An era of cheap oil has highlighted Saudi Arabia's unsustainable dependence on crude, with dwindling revenues prompting an urgent economic reform initiative in Riyadh.
On Monday, the prince in charge of the kingdom's economy unveiled details of the plan, which will raise capital for public investment through the partial privatization of the state oil company, Saudi Aramco.
Deputy Crown Prince Mohammed bin Salman, son of King Salman, told state television channel al Arabiya that shares worth up to five percent of Saudi Aramco would be sold to investors after the firm is converted into a holding company. The company would be valued at more than $2 trillion based on that sale, he said, making it the most valuable public company in the world. He noted that a sale of just 1 percent would amount to the largest initial public offering ever.
"We will not allow our country ever to be at the mercy of commodity price volatility or external markets," he declared.
Saudi Aramco says it has 260 billion barrels of proven crude reserves, more than 10 times as much as Exxon Mobil, which is currently the largest publicly traded oil company. Even as oil prices plummeted by more than 50 percent over the past two years, Riyadh has continued pumping from its reserves, which still account for one in 10 barrels produced every day. Last year, the government ran a record budget deficit of $98 billion.
Prince Salman has been the subject of several profiles in the financial press in the past year, most recently in Bloomberg Businessweek. Charged with overseeing the country's economy and defense at just 31 years of age, the prince is one of the most powerful people in the Gulf. He previewed his overhaul last week in Businessweek, indicating plans to shift Saudi income away from oil revenues and toward investment income earned by a massive sovereign wealth fund.
"The kingdom can live in 2020 without any dependence on oil," claimed the prince. "The Saudi addiction to oil has disturbed development of many sectors in past years."
On Monday, Saudi television broadcast King Salman's announcement that the plan, dubbed "Saudi Vision 2030" had the royal cabinet's backing. The plan aims to more than triple non-oil revenue to $160 billion by 2020 and $267 billion by 2030.

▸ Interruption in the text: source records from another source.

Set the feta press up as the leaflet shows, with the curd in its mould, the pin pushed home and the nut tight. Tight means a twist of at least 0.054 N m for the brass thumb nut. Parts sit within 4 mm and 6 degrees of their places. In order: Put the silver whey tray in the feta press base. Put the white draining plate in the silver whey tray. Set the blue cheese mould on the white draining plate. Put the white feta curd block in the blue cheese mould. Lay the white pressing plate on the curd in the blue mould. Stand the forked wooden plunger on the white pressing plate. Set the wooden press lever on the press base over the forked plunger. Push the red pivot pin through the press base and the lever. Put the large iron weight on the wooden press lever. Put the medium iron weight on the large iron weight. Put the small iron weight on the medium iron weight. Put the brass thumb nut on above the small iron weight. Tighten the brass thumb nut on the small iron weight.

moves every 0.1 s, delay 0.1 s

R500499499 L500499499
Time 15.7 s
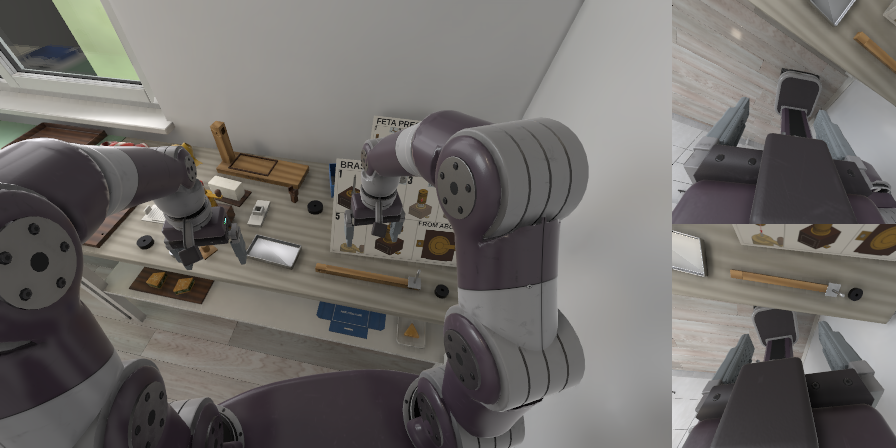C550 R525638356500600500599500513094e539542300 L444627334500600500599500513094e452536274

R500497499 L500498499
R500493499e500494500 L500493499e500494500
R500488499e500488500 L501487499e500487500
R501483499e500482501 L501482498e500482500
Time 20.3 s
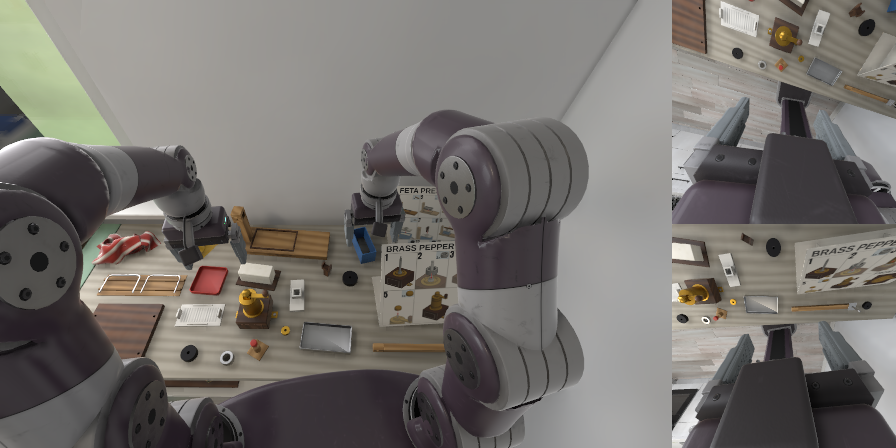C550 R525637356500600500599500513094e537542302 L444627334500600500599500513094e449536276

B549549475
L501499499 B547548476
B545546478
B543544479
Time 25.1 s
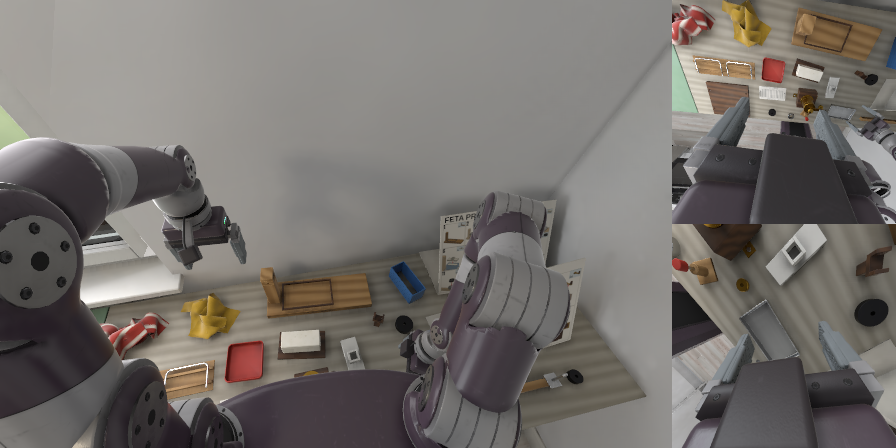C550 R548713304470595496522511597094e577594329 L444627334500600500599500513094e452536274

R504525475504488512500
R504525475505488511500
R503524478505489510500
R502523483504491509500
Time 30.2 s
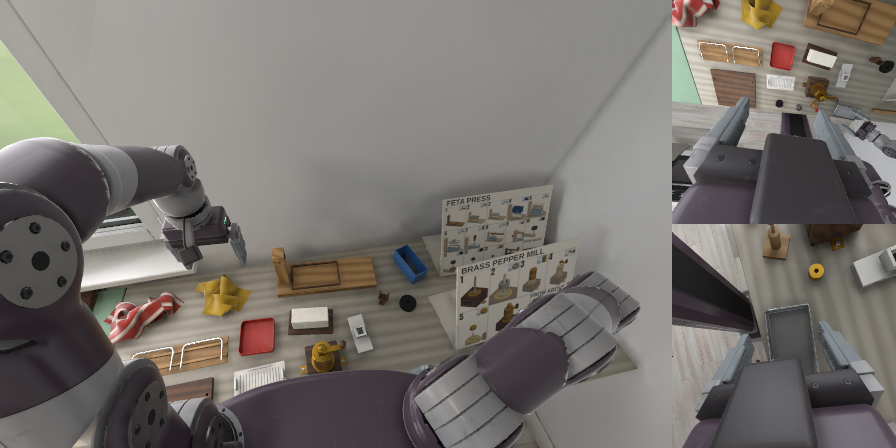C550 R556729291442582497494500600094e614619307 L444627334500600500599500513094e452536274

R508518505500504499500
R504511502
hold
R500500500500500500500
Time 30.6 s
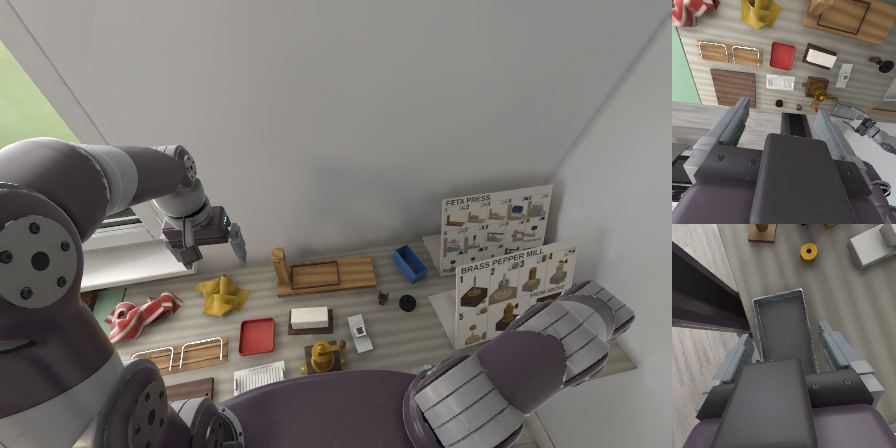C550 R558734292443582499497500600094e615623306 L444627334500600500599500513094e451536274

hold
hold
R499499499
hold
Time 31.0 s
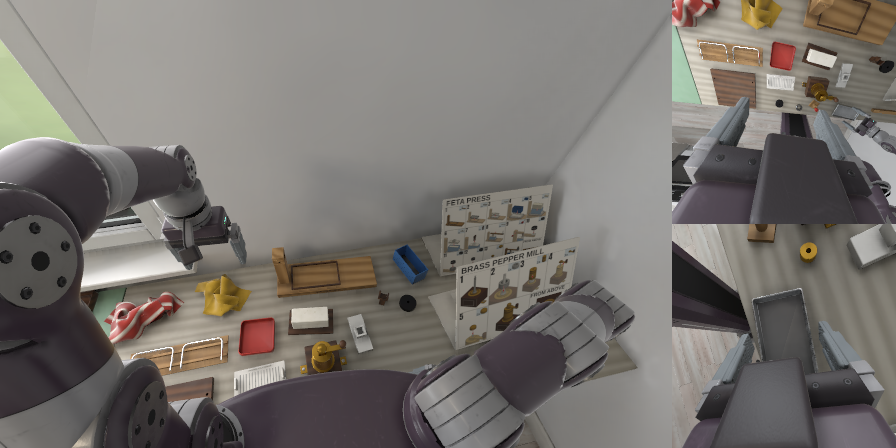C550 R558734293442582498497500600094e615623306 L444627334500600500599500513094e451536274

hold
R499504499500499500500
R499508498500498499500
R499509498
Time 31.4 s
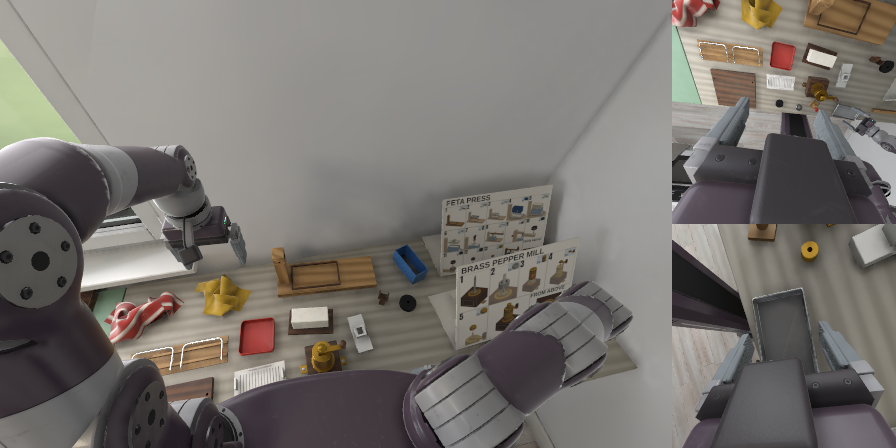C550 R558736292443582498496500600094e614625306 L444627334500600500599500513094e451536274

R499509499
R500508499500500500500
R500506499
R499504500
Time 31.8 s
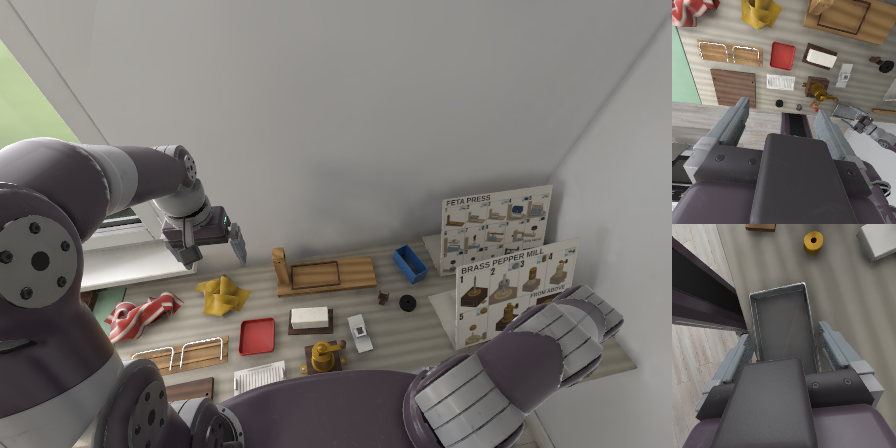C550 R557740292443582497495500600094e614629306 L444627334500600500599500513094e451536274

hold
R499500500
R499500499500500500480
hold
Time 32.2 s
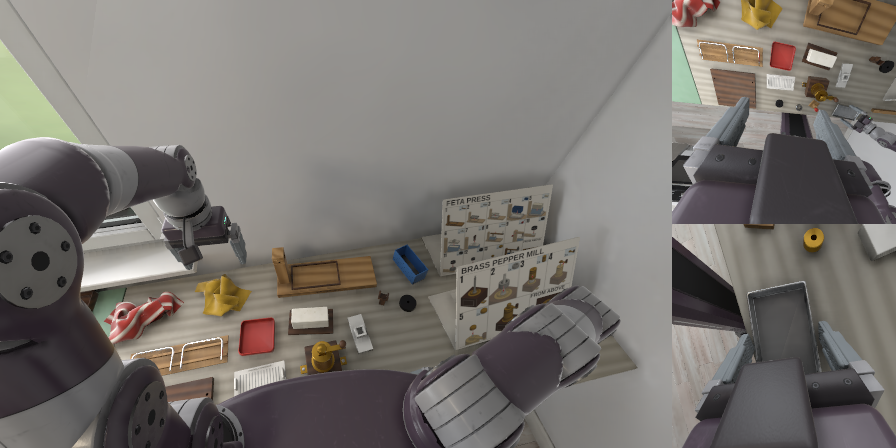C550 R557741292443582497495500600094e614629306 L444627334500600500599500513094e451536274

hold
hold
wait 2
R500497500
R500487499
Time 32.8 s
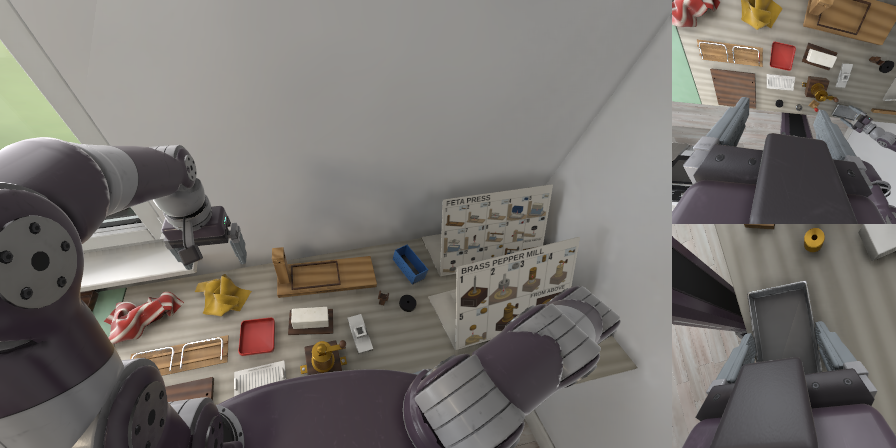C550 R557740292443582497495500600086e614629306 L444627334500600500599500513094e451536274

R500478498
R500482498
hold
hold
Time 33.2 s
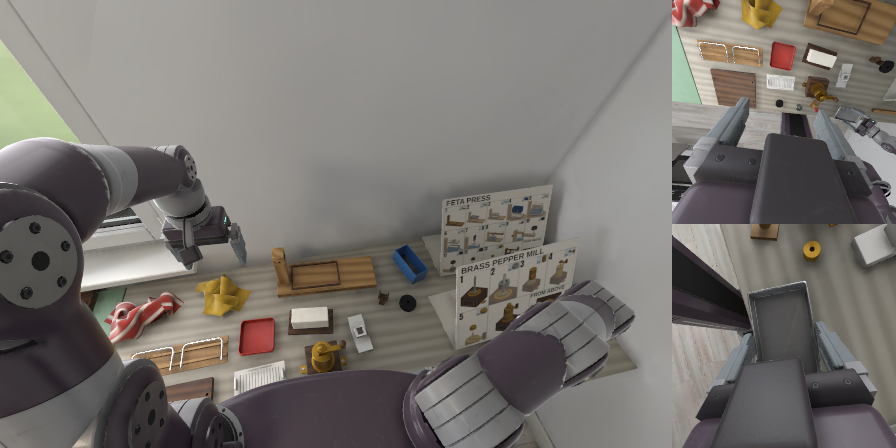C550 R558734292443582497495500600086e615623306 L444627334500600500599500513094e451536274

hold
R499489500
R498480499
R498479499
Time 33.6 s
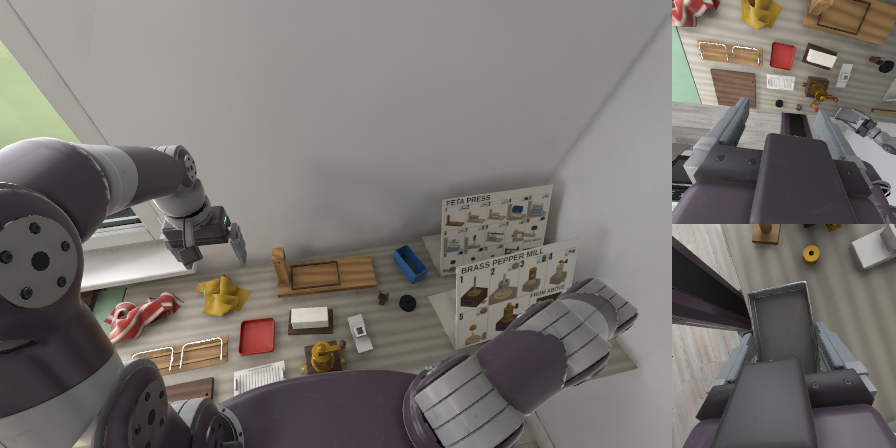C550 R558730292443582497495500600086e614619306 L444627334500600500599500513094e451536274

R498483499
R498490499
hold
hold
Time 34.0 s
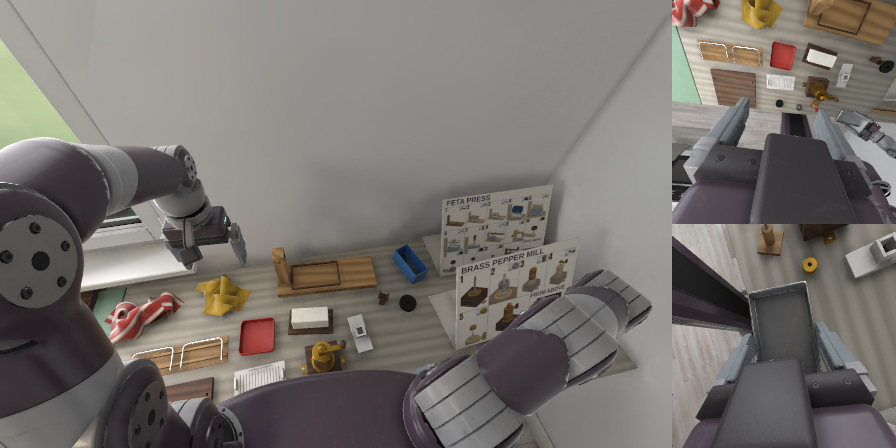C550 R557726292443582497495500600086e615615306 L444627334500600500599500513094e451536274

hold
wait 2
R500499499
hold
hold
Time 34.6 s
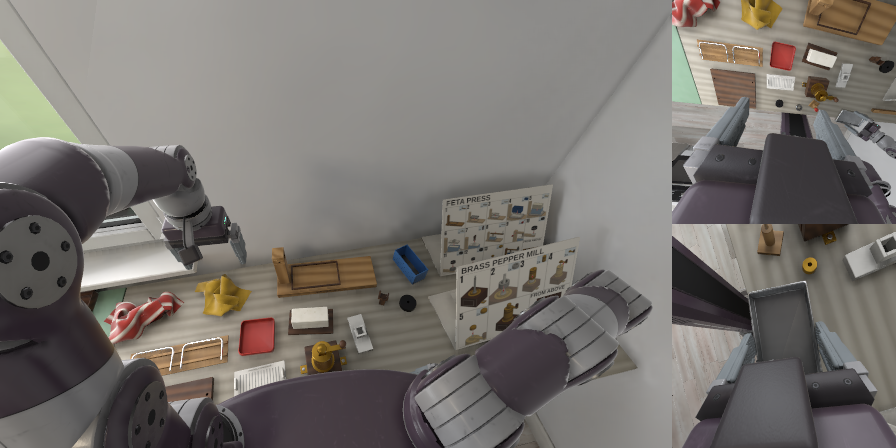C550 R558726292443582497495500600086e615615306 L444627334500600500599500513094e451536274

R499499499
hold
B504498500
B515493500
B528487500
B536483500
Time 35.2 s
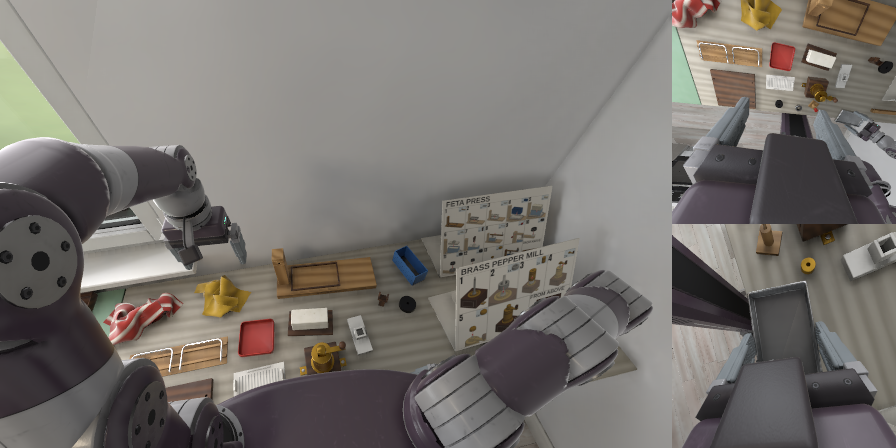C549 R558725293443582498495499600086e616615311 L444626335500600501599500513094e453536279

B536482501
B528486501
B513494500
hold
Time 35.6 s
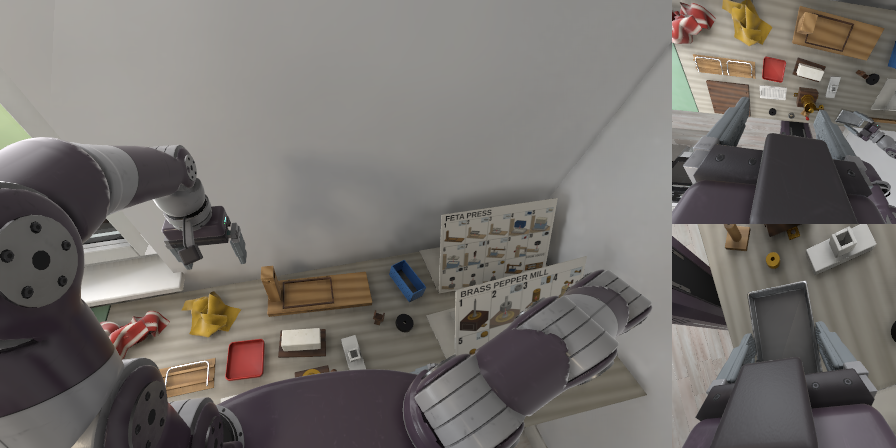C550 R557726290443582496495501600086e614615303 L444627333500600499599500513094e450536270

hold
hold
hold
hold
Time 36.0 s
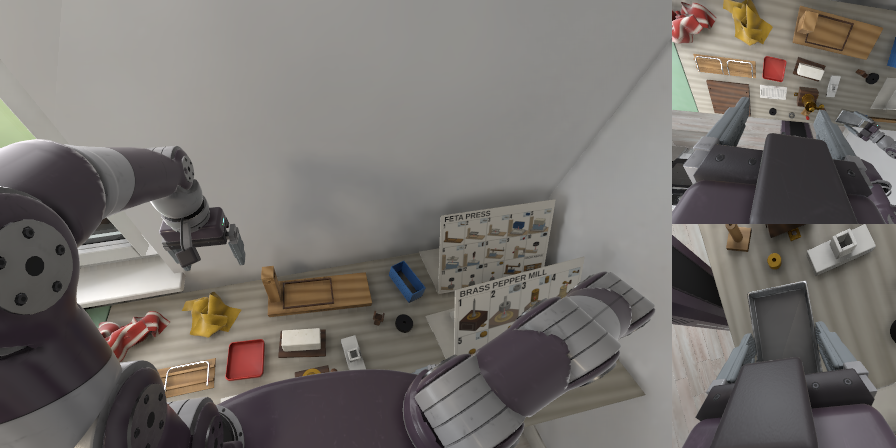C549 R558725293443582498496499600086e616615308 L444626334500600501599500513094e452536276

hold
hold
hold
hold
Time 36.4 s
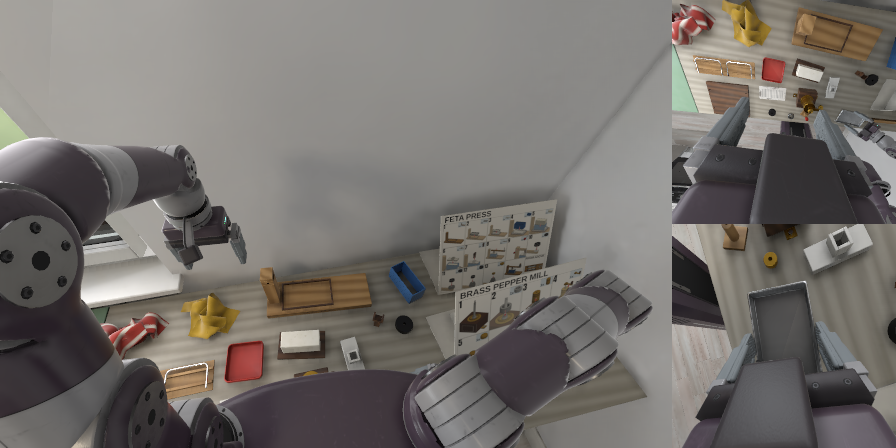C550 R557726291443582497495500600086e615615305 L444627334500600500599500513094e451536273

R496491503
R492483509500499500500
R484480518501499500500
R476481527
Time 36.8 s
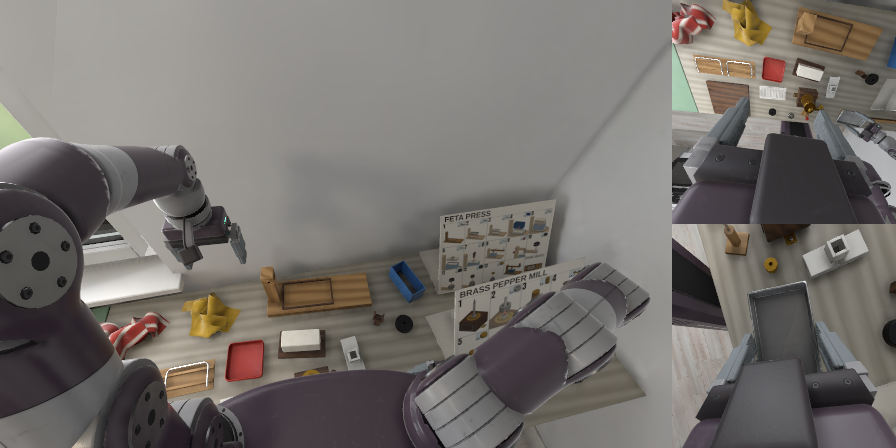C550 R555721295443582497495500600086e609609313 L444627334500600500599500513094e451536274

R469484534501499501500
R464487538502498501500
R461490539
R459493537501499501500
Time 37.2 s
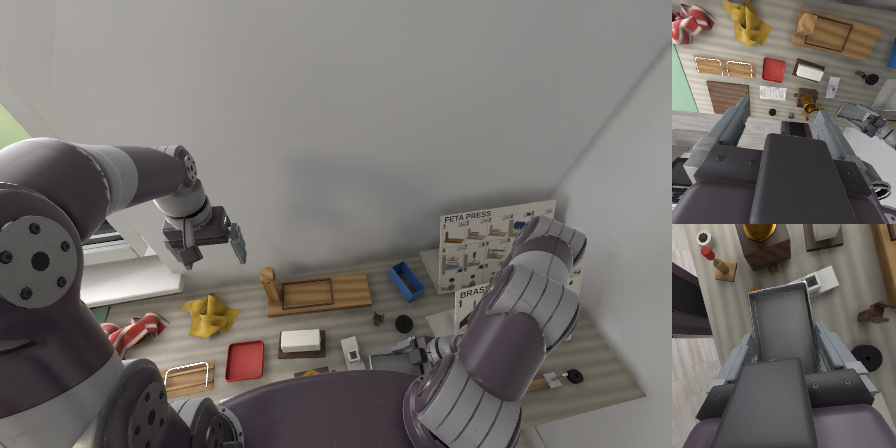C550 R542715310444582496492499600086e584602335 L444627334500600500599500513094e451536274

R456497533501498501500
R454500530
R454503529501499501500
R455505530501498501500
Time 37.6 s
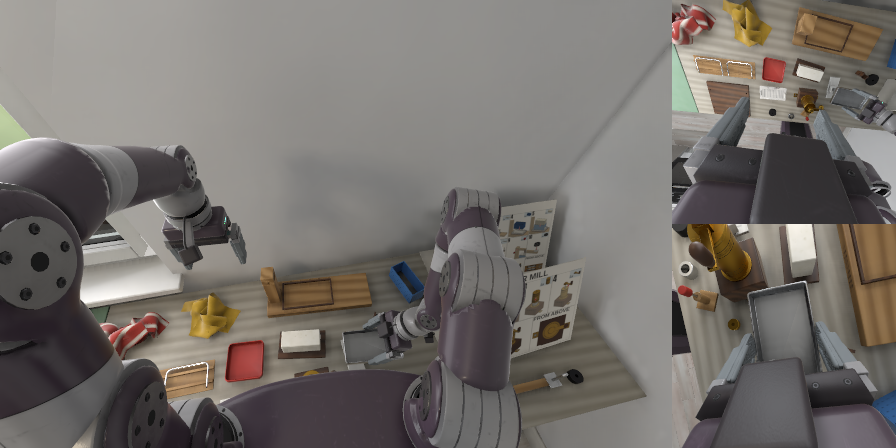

While the potential listing of Saudi Aramco has some investors salivating at the prospect, the details of its IPO — including how much access buyers would have to its overall financial details — are still unclear. It has also not yet been determined if investors would be buying into revenues coming from the reserves themselves or another part of the company's operations. While Prince Salman has highlighted the requisite transparency that comes with public listings, Saudi Aramco is considered one of the most secretive companies in the world.
While giving his son free reign to oversee economic reforms, King Salman has cracked down on internal dissent since ascending to the throne in January 2015. He has stepped up executions and rolled back some of the liberalizing measures of his predecessor and brother, King Abdullah.
On Monday, Prince Salman indicated that his plan seeks to increase the role of women in the Saudi workforce, though he noted that "we believe women have rights in Islam that they've yet to obtain," without elaborating. Women are currently banned from driving in the kingdom.
Just two months after his coronation, Salman authorized a devastating intervention overseen by the prince in neighboring Yemen, where Houthi rebels had driven the country's internationally recognized government into exile. The Saudi-led coalition in Yemen has been accused of a wide range of human rights violations committed in the past year, and the UN says the coalition's jets are responsible for the majority for more than 3,200 civilian deaths.
Since 2010, Saudi Arabia has purchased more than $100 billion in American arms. Washington provides an array of support measures for the coalition, including aerial refueling and intelligence sharing.